Proyek penanganan darurat ini berlokasi di Desa Capar berdasarkan rekomendasi kajian geologi dari Dinas Energi dan Sumber Daya Mineral guna memastikan keamanan area dari potensi longsor lanjutan.
Area pembangunan memiliki luas sekitar 47.000 meter persegi dan dirancang sebagai hunian yang layak, cepat dibangun, serta aman bagi masyarakat terdampak.
Menteri Pekerjaan Umum Dody Hanggodo menyampaikan pembangunan dilakukan secara cepat agar warga segera mendapatkan tempat tinggal yang aman dan nyaman.
“Huntara PU biasanya dikerjakan sekitar tiga mingguan. Harapannya sebelum Lebaran sudah bisa ditempati. Lengkap dengan fasilitas umum, kamar mandi, dan sarana pendukung lainnya. Kurang lebih seperti yang pernah kita bangun di Sumatera Utara dan Aceh, lengkap dengan tempat tidur, lemari, dan kipas angin,” jelas Menteri PU, Dody Hanggodo.
Gunakan Sistem Baja Modular MOLI
Hunian sementara menggunakan sistem struktur baja modular MOLI yang memungkinkan pemasangan tanpa alat berat sehingga mempercepat waktu konstruksi dan meminimalkan dampak terhadap kondisi tanah.
Setiap blok bangunan memiliki luas 288 meter persegi dan terdiri dari 16 modul yang dapat menampung 12 keluarga atau 48 orang.

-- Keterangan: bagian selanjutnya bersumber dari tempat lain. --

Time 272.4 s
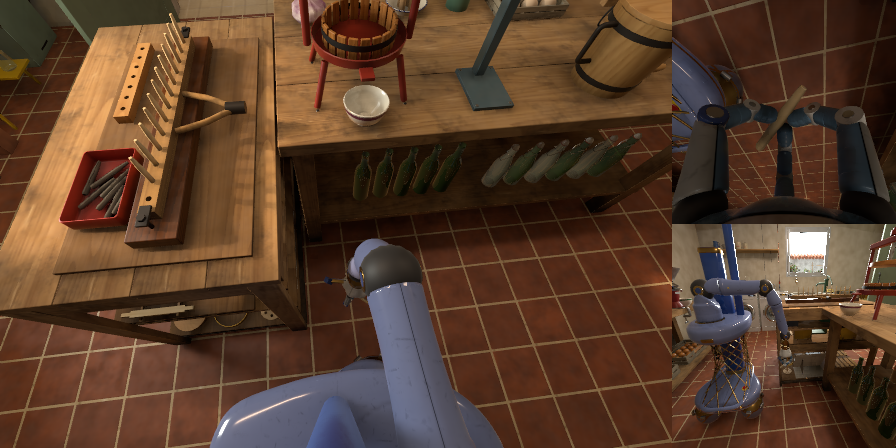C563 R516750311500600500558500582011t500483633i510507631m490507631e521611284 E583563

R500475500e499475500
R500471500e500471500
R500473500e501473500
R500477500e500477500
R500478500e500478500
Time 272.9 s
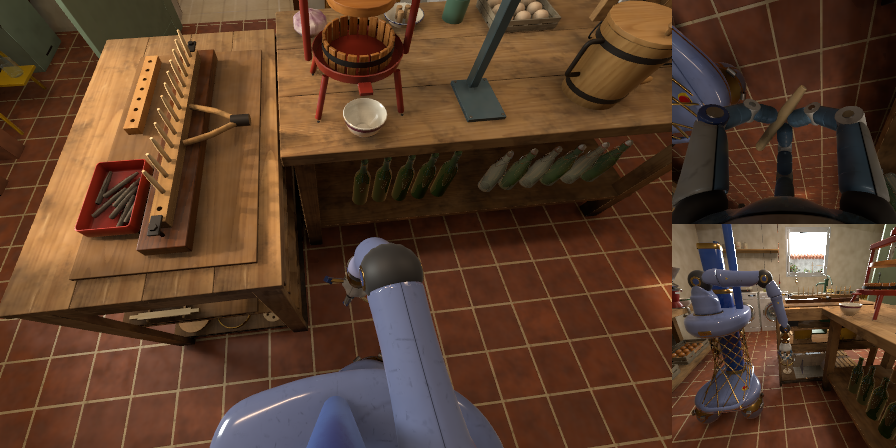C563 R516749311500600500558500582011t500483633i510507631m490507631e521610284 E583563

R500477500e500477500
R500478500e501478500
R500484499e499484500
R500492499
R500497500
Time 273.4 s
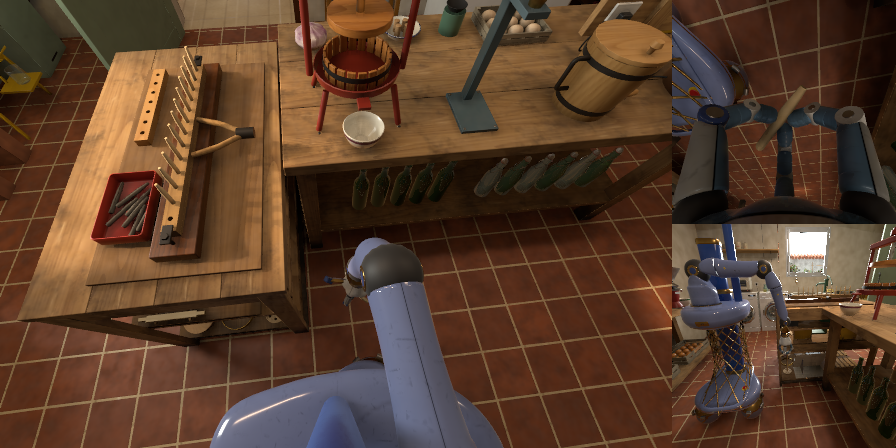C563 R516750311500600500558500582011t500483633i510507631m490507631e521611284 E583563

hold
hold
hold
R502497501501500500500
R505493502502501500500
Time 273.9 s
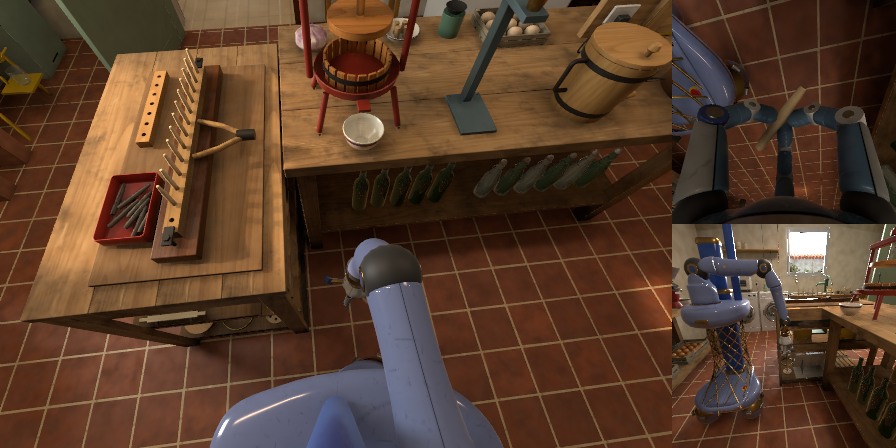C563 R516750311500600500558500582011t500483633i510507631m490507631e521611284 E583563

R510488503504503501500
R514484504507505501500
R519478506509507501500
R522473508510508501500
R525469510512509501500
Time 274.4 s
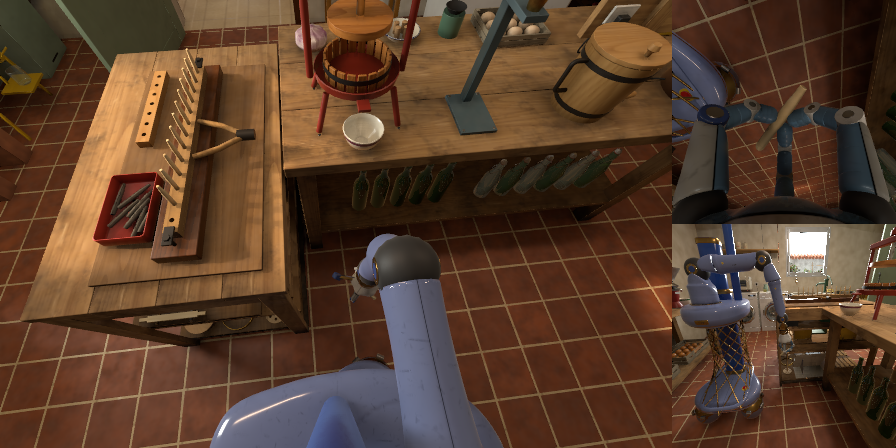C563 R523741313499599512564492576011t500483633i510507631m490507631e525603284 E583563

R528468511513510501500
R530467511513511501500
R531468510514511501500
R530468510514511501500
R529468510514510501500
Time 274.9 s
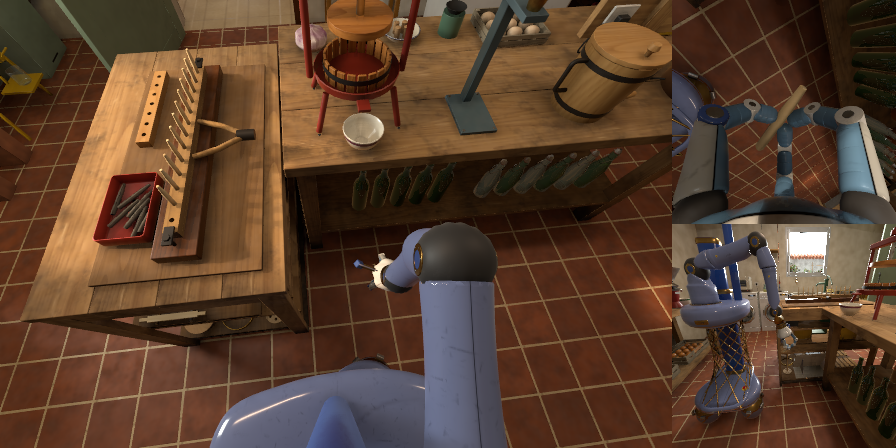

Total terdapat 38 blok bangunan yang dibagi ke dalam 11 zona dari A hingga K di kawasan tersebut.
Fasilitas sanitasi disediakan dengan rasio satu unit untuk delapan penghuni dengan total 228 toilet dan 228 kamar mandi.
Selain unit hunian, pemerintah juga menyiapkan fasilitas pendukung seperti mushola dan area terbuka untuk menunjang kebutuhan sosial dan aktivitas warga selama masa tanggap darurat.

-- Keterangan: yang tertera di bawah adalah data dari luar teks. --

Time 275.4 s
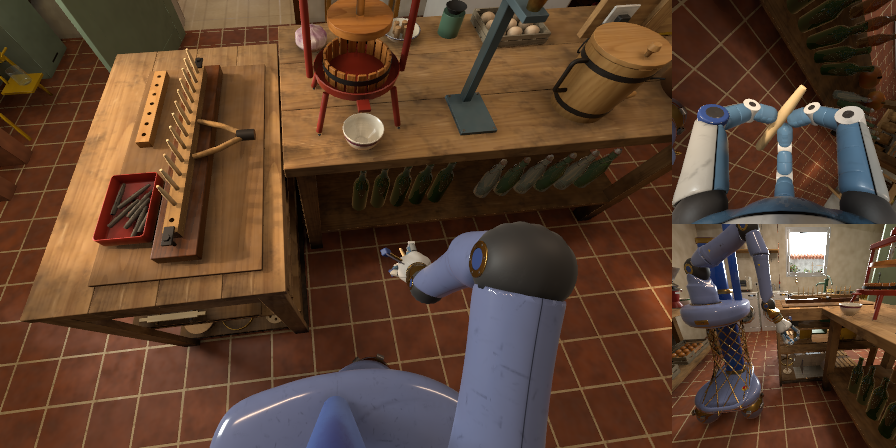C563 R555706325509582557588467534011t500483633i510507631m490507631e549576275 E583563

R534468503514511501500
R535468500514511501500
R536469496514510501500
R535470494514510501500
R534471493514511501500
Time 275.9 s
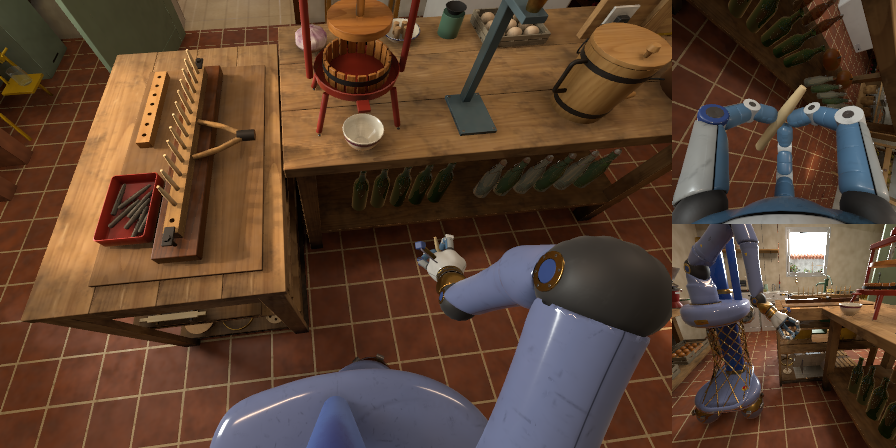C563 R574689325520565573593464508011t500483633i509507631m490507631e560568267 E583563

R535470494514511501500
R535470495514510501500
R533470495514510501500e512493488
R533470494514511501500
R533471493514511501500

Sistem air bersih disuplai melalui jaringan air dan sumur, sedangkan pengolahan air kotor menggunakan instalasi biotech berkapasitas 5 meter kubik per blok yang dialirkan melalui saluran drainase yang telah disiapkan.
Pasokan listrik kawasan hunian sementara terhubung dengan jaringan PLN.
Dukung Pemulihan dan Rehabilitasi
Untuk menjaga stabilitas lahan, dilakukan penataan kontur berupa undakan atau terasering pada tahap persiapan area.
Hingga dokumentasi per 17 Februari 2026, proyek didukung tujuh unit excavator, tiga unit bulldozer, dan satu unit vibro.
Direktur Utama WIKA Agung Budi Waskito BW menyatakan proyek ini menjadi bentuk kehadiran pemerintah dalam menyediakan hunian bermartabat bagi masyarakat terdampak bencana.
"Inisiatif ini selaras dengan semangat Asta Cita pemerintah, khususnya dalam penguatan ketahanan masyarakat, pemerataan pembangunan, dan perlindungan warga dalam situasi darurat. WIKA berkomitmen menghadirkan solusi konstruksi cepat, aman, dan berkelanjutan untuk mendukung pemulihan kehidupan masyarakat,” ujar Agung BW.
Hunian sementara tersebut direncanakan segera dimanfaatkan masyarakat terdampak sambil menunggu proses rehabilitasi dan rekonstruksi hunian permanen selesai dilaksanakan.